Cette mutation allonge les paires de chromosomes appelés 1 A et 1 B. D’une part, 1 A comporte une erreur qui n’est pas présente dans la moitié 1 B. D’autre part, 1 B contient aussi une erreur qui rend inutiles des informations essentielles. Un œuf fécondé par un spermatozoïde présentant la même variation du chromosome 1 ne peut survivre. Effectivement, il manque une autre moitié essentielle dans la combinaison de 1A+1A ou 1B+1B.
Selon les chercheurs, ces erreurs peuvent être corrigées naturellement par recombinaison. C’est-à-dire que les chromosomes peuvent échanger l’ADN défectueux contre de l’ADN fonctionnel. Néanmoins, chez les tritons à crête, les paires de chromosomes 1 ne sont pas mélangées les unes aux autres. Ceux qui survivent portent un chromosome 1A et un chromosome 1B, et la moitié est condamnée à mourir à chaque génération.
Un système létal équilibré chez les tritons crêtés ?
Ce scénario, connu sous le nom de système létal équilibré, est l’un des plus grands mystères de la biologie évolutive. Des animaux comme les tritons marbrés, les drosophiles et quelques plantes connaissent également un sort plus ou moins similaire.
Les scientifiques pensent que leurs gènes mortels pourraient être une erreur évolutive. Peut-être l’ont-ils hérité d’un ancêtre lointain en raison d’un avantage à court terme.

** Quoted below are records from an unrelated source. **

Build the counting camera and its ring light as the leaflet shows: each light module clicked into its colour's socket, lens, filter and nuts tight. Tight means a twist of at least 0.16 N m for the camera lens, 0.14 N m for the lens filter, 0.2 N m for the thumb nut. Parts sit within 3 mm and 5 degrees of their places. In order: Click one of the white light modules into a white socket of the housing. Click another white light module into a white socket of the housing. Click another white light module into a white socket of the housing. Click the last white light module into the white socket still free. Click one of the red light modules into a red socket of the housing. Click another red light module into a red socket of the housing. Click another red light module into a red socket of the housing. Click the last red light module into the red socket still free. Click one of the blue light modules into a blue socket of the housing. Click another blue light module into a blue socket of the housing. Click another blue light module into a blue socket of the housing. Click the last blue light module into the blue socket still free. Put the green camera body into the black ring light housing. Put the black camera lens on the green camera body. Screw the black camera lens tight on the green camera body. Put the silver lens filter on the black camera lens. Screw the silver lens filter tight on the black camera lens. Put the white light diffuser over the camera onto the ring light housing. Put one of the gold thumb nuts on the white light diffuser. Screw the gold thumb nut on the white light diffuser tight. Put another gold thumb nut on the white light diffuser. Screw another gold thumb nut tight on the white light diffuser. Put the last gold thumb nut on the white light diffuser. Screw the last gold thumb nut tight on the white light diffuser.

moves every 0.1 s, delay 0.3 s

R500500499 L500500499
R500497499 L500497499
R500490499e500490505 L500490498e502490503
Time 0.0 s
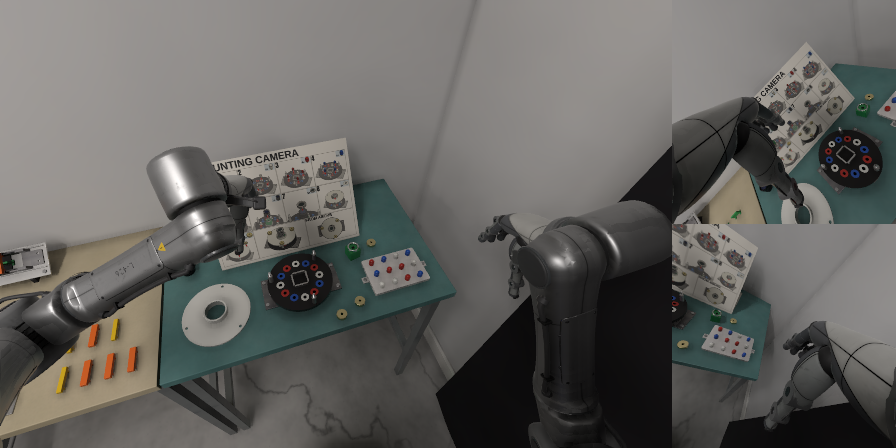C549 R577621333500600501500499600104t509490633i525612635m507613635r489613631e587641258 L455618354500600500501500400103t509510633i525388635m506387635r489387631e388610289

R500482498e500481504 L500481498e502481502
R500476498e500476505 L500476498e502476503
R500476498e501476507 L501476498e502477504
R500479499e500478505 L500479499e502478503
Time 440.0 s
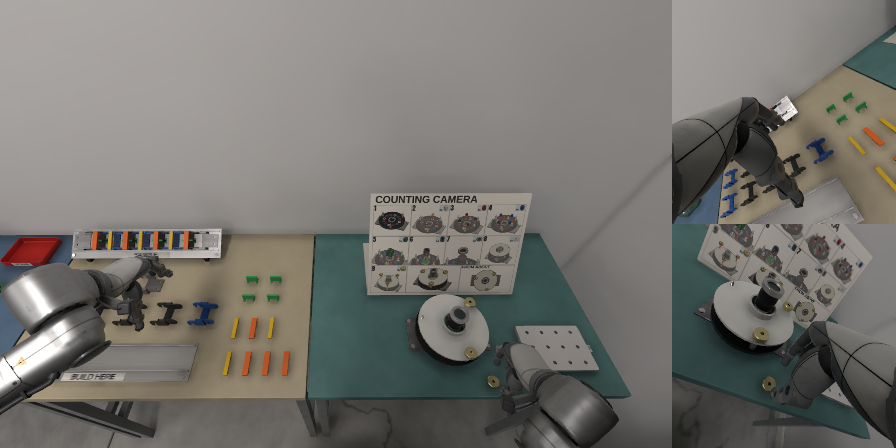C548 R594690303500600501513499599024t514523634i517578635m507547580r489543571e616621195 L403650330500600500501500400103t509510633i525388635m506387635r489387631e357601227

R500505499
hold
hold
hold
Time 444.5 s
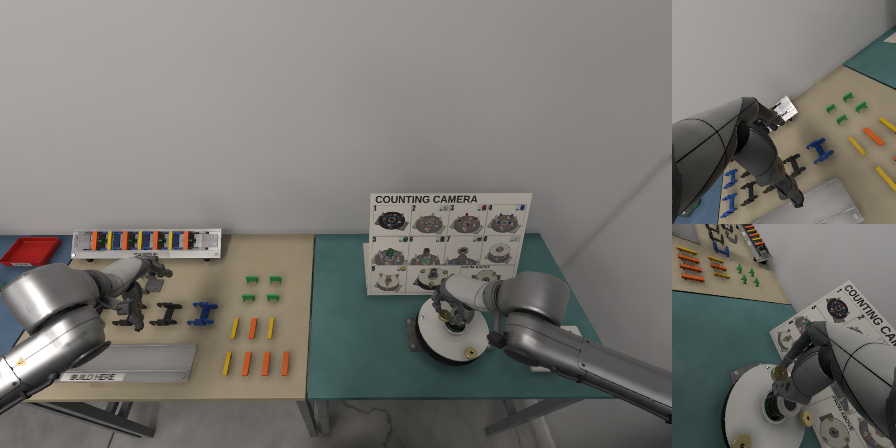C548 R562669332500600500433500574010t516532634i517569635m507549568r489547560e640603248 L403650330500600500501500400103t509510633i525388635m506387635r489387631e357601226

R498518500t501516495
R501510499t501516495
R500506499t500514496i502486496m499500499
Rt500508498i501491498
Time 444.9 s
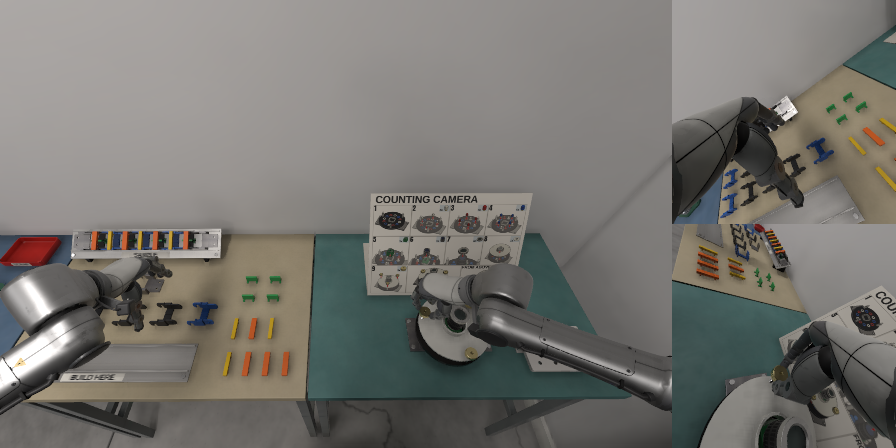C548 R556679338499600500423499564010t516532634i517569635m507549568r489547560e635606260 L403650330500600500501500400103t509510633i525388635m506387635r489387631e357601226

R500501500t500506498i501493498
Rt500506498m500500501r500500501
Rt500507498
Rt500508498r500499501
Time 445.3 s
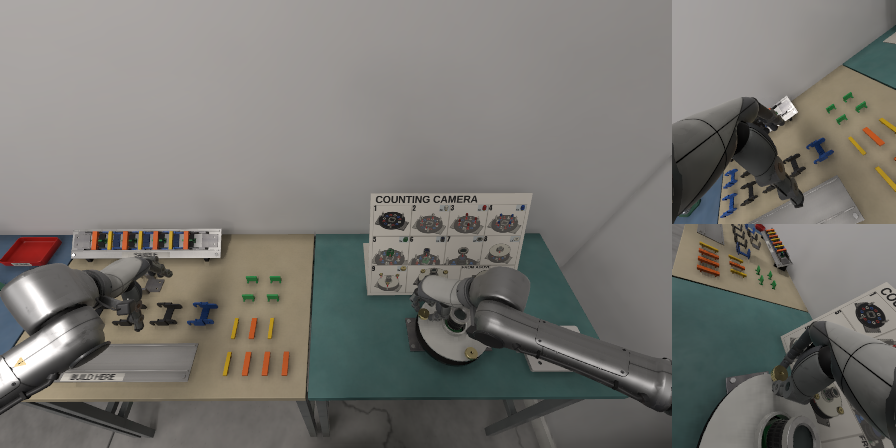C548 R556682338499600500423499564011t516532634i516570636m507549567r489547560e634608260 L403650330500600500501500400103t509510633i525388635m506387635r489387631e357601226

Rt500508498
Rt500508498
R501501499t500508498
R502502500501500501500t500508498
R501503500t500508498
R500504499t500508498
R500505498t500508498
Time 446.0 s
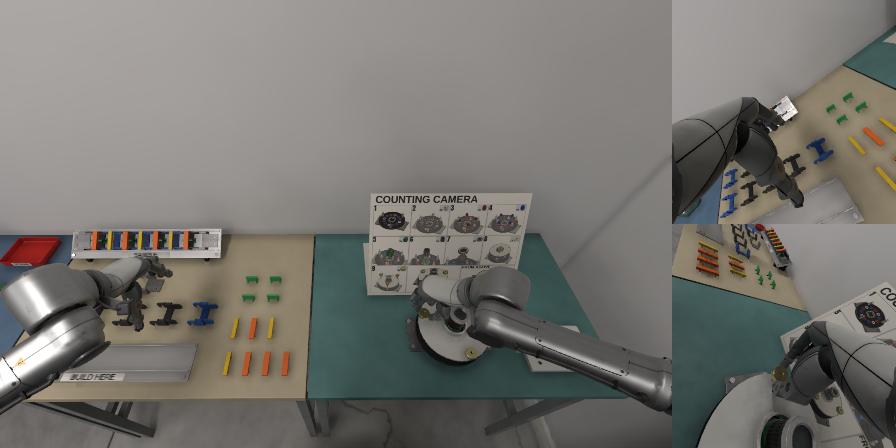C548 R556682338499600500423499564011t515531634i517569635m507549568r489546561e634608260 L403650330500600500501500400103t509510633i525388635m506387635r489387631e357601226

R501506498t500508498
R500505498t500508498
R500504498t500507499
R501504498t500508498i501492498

« Pour expliquer l’évolution des systèmes létaux équilibrés, il faut un scénario dans lequel les avantages à court terme « trompent » la sélection naturelle pour qu’elle opte pour un arrangement qui est en fait préjudiciable à long terme. »
Ben Wielstra, biologiste évolutionniste à l’université de Leiden
Les scientifiques cherchent également des réponses dans des groupes de gènes à l’intérieur des chromosomes, les supergènes. Ces derniers sont regroupés et hérités comme une seule unité. C’est-à-dire qu’ils ne peuvent pas être recombinés dans la descendance.
Une mutation génétique et létale attachée au niveau de l’un de ces allèles de supergène pourrait créer une boucle de rétroaction. Celle-ci va favoriser la survie et la reproduction chez les tritons avec des paires de chromosomes 1A et 1 B. Il va aussi maintenir les mutations fixes dans la population.
Cependant, cette idée doit encore être étudiée au niveau génomique et en utilisant le séquençage de nouvelle génération.